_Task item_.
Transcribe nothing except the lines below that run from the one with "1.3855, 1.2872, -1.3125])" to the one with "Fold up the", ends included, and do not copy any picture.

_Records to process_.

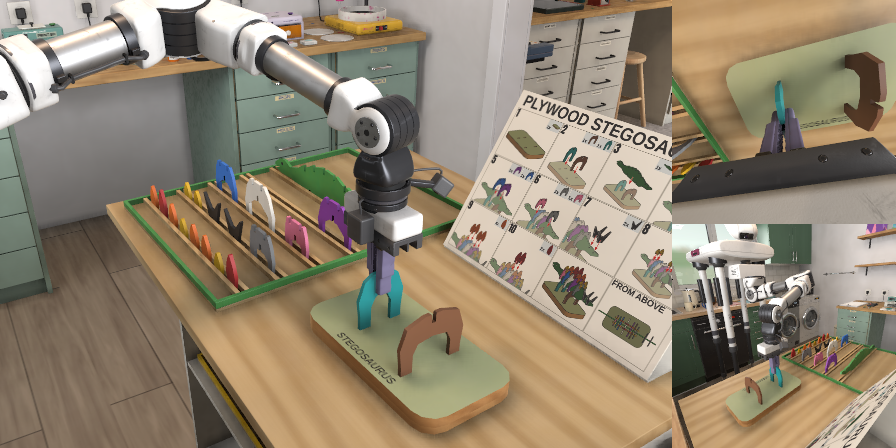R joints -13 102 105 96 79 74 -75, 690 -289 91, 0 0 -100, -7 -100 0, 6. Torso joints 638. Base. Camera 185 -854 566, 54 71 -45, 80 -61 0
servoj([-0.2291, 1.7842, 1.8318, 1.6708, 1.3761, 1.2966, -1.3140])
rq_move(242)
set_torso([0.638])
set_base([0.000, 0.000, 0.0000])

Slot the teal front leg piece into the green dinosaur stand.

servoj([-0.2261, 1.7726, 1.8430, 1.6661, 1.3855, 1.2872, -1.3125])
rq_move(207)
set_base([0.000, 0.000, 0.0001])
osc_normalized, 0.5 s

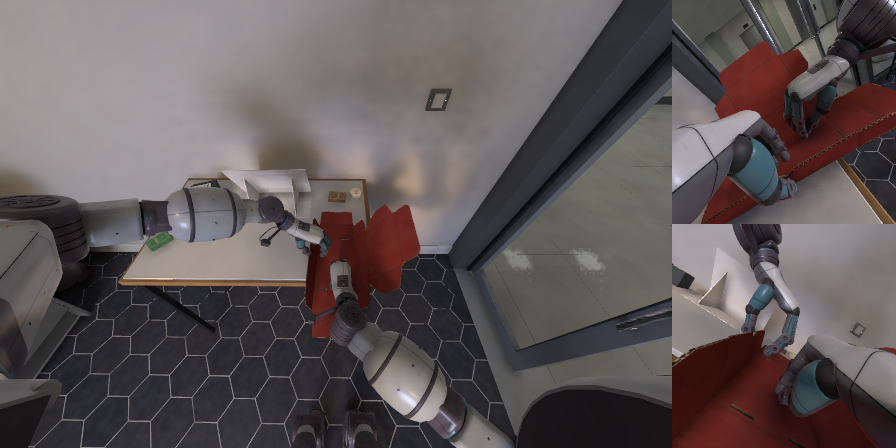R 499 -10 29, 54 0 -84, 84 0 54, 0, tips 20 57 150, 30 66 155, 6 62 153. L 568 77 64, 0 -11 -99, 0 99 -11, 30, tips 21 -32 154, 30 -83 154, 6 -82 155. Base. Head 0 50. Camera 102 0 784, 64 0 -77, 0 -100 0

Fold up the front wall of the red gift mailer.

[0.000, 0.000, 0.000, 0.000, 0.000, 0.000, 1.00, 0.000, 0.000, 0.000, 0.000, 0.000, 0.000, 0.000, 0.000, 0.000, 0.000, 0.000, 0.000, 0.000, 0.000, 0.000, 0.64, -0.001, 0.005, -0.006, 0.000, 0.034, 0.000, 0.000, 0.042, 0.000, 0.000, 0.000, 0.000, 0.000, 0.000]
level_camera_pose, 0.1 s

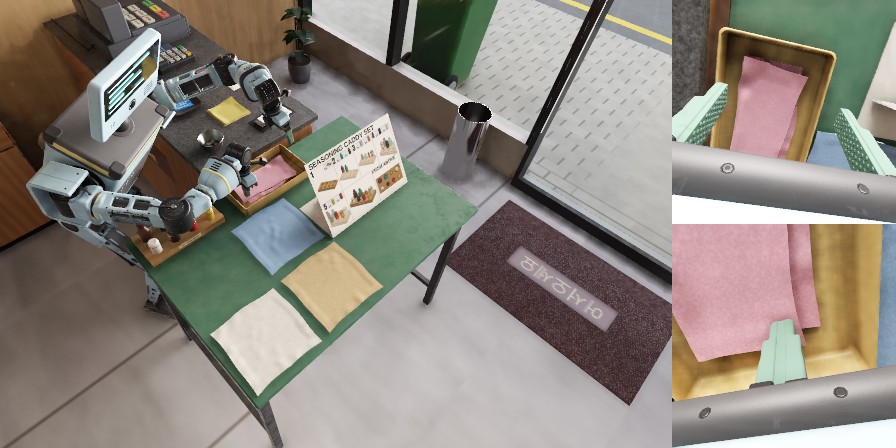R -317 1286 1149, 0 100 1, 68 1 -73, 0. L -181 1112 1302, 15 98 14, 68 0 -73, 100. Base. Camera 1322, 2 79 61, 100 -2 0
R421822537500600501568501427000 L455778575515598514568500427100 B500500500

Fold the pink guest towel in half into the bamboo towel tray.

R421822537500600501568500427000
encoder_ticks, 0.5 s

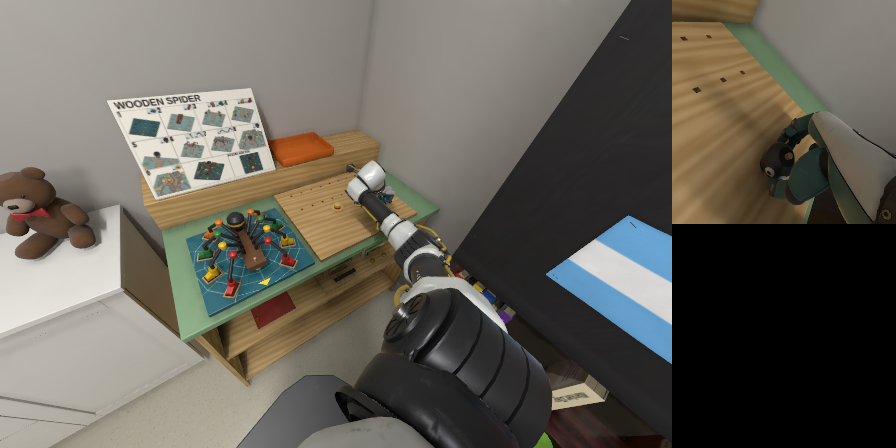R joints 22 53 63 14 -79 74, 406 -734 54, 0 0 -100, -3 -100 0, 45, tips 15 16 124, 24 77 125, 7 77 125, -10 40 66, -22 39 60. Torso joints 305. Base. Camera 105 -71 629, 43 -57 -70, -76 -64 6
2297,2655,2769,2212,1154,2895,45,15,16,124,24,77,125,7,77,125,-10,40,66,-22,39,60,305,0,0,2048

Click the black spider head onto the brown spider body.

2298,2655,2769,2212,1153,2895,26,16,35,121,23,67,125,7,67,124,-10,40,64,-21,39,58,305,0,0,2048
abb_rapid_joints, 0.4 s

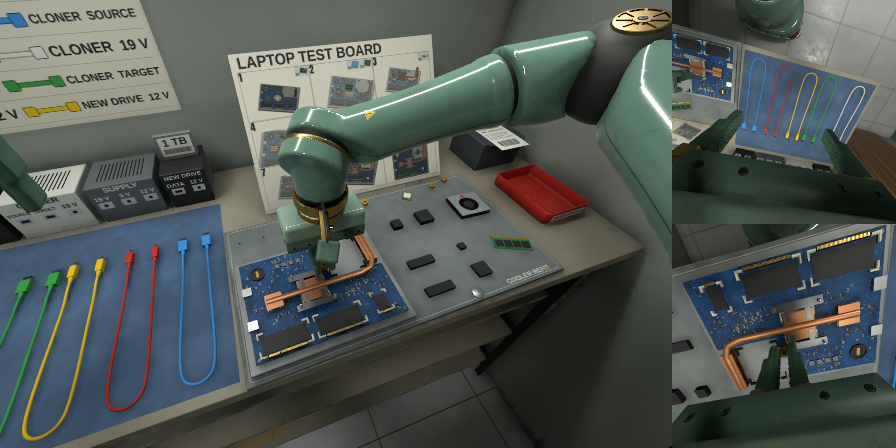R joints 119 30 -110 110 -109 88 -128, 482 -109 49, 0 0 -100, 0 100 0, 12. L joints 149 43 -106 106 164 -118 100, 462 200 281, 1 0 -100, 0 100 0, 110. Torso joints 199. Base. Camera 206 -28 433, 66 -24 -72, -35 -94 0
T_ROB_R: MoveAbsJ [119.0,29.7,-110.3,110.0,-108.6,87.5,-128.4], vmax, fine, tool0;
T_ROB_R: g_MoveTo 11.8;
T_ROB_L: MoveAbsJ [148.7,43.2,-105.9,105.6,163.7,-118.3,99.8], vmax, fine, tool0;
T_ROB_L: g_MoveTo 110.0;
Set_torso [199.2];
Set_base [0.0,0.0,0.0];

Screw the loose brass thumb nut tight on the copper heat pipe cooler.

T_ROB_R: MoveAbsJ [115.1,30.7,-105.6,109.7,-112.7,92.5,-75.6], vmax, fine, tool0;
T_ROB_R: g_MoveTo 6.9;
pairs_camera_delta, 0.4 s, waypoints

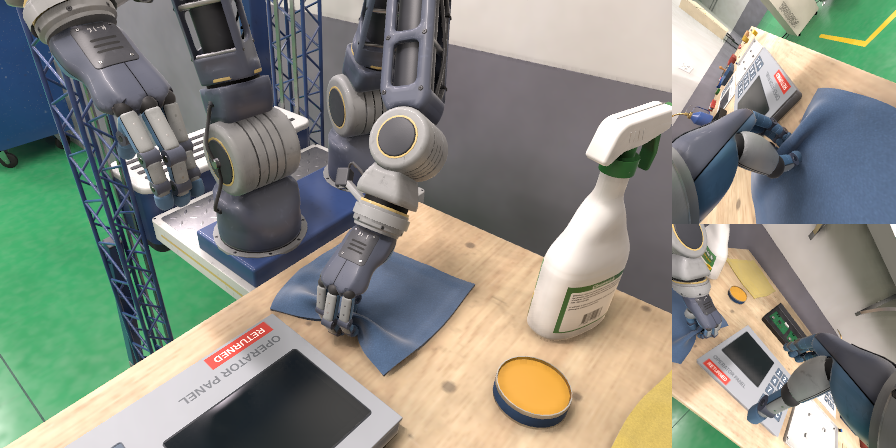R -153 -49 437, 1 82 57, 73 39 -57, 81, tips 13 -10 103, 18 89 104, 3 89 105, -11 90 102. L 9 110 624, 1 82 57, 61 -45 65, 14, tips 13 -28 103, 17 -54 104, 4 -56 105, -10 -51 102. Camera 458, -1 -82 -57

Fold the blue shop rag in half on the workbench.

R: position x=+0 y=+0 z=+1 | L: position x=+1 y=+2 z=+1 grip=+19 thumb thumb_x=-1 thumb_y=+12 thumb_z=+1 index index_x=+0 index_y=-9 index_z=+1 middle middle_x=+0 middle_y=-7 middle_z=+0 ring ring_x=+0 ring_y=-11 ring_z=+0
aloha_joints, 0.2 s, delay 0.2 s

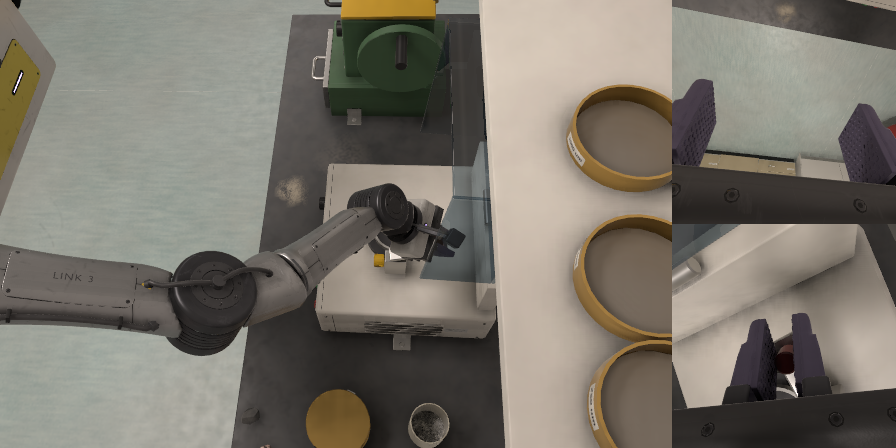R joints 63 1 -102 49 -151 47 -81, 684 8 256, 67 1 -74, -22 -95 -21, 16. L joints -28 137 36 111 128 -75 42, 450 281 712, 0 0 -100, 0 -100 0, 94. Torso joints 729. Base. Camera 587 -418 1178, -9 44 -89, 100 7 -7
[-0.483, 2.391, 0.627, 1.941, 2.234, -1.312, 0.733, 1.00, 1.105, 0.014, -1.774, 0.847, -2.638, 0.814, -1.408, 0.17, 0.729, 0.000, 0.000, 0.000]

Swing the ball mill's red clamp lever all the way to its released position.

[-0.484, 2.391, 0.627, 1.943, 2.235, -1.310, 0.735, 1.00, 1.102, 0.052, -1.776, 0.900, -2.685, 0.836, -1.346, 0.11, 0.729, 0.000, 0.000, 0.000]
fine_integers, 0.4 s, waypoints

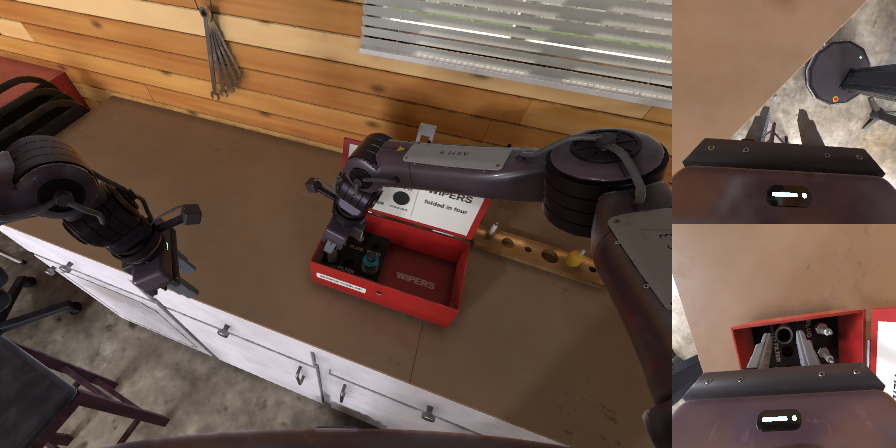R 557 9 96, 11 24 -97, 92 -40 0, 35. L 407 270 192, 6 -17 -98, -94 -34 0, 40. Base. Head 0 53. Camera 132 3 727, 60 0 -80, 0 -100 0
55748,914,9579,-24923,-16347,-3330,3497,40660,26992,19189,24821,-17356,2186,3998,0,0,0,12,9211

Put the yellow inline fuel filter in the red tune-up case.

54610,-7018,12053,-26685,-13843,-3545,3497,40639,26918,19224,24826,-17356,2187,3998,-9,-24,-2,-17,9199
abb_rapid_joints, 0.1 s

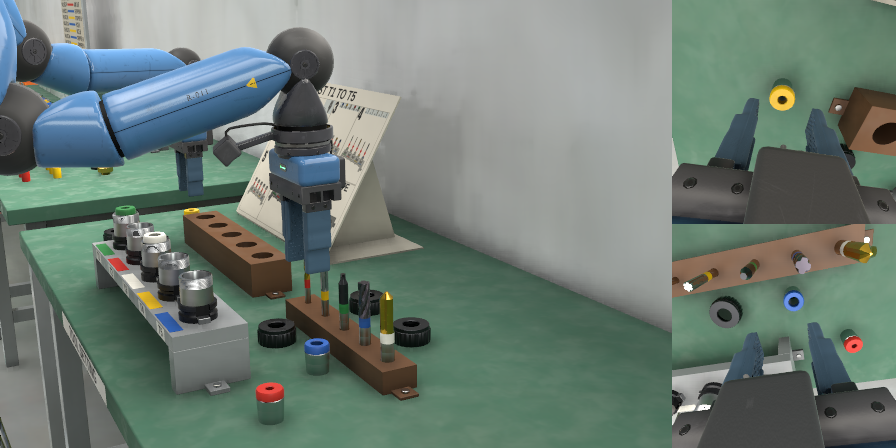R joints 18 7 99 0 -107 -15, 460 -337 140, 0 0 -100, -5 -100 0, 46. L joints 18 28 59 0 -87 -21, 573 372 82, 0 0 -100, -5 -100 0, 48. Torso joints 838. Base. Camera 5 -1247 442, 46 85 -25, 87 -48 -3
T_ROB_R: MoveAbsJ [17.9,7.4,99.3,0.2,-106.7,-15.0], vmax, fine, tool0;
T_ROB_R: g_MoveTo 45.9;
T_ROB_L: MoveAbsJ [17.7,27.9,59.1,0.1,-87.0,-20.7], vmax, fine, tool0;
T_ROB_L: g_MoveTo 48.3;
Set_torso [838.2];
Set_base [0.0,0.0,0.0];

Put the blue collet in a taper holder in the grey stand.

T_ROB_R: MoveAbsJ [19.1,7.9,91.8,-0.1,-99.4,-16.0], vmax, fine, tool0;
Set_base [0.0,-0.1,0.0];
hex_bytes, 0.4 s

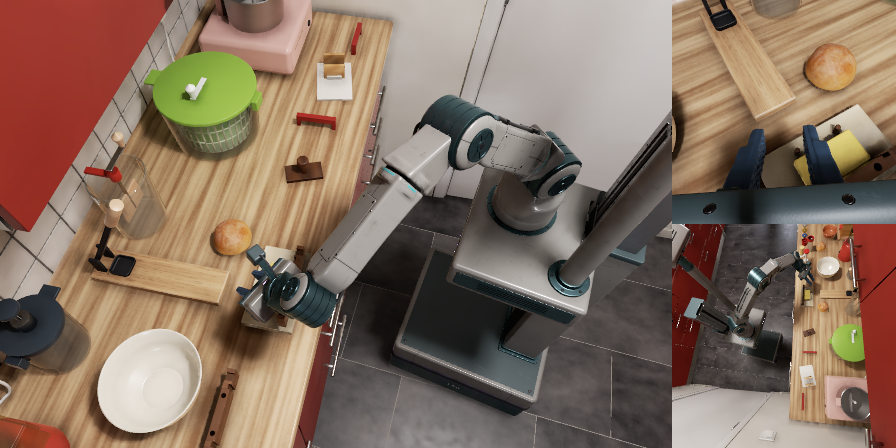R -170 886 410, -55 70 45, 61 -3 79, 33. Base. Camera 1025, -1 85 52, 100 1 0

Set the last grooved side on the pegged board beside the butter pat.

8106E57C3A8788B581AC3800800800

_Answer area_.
servoj([-0.2261, 1.7726, 1.8430, 1.6661, 1.3855, 1.2872, -1.3125])
rq_move(207)
set_base([0.000, 0.000, 0.0001])
osc_normalized, 0.5 s

R 499 -10 29, 54 0 -84, 84 0 54, 0, tips 20 57 150, 30 66 155, 6 62 153. L 568 77 64, 0 -11 -99, 0 99 -11, 30, tips 21 -32 154, 30 -83 154, 6 -82 155. Base. Head 0 50. Camera 102 0 784, 64 0 -77, 0 -100 0

Fold up the front wall of the red gift mailer.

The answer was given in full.